An Expert Advisor is a trading robot for MetaTrader 4 or 5 that runs on your chart and executes trades automatically based on rules you (or a developer) programmed. It can scan the market, generate signals with indicators like RSI or moving averages, and place orders 24/5 without you being at the screen.

When you attach an EA to a chart, MetaTrader calls three main functions: OnInit() (runs once at start — setup and validation), OnTick() (runs on every price tick — where signals and orders are handled), and OnDeinit() (runs when the EA is removed — cleanup). The EA keeps running as long as the chart is open and AutoTrading is enabled.

Yes. Once attached to a chart and with AutoTrading turned on, an EA can open and close trades by itself according to its code. You can also configure some EAs to only show alerts and let you confirm trades manually.

An Expert Advisor can place trades; an indicator only analyzes price and draws on the chart — it cannot trade. Indicators are often used inside EAs to generate signals (e.g. RSI, MACD), so the EA is the "brain" that decides when to buy or sell.

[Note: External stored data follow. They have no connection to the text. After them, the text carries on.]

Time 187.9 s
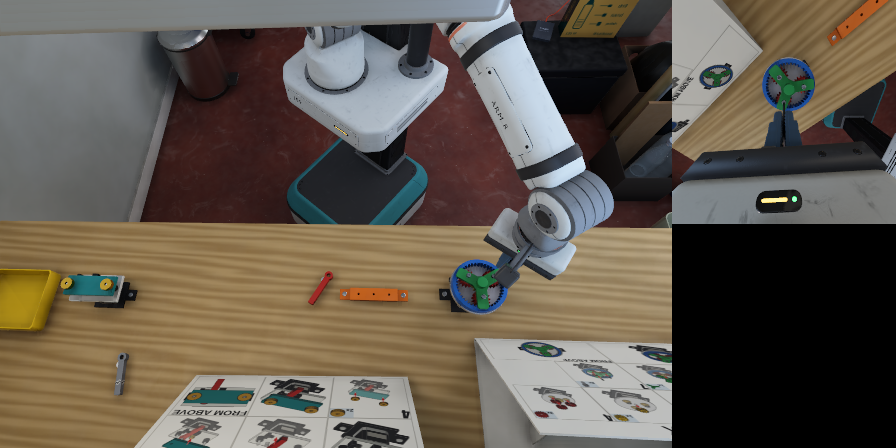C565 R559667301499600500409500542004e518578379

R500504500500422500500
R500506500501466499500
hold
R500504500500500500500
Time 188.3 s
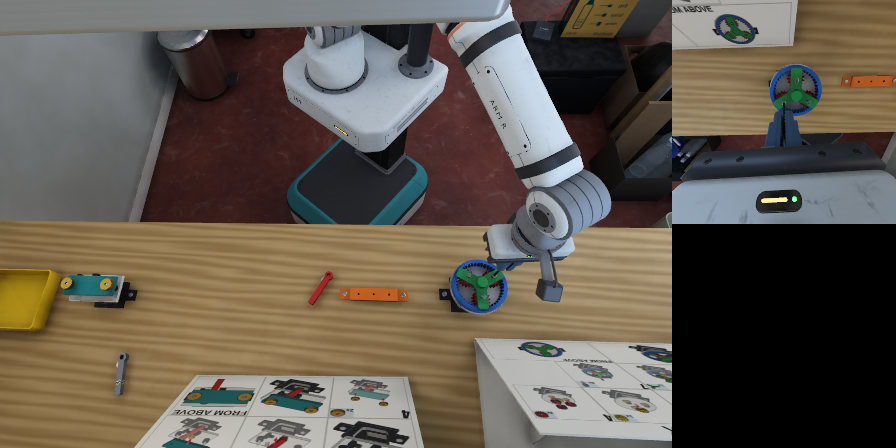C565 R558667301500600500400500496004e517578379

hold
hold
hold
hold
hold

Yes, if MetaTrader is running on your PC, the PC must stay on (and MetaTrader open) for the EA to run. Many traders use a VPS (Virtual Private Server) so the EA runs 24/7 even when their own computer is off.

There is no guarantee. EAs run your strategy consistently, but profitability depends on the strategy, market conditions, broker execution, and risk settings. Always backtest and use a demo account before going live.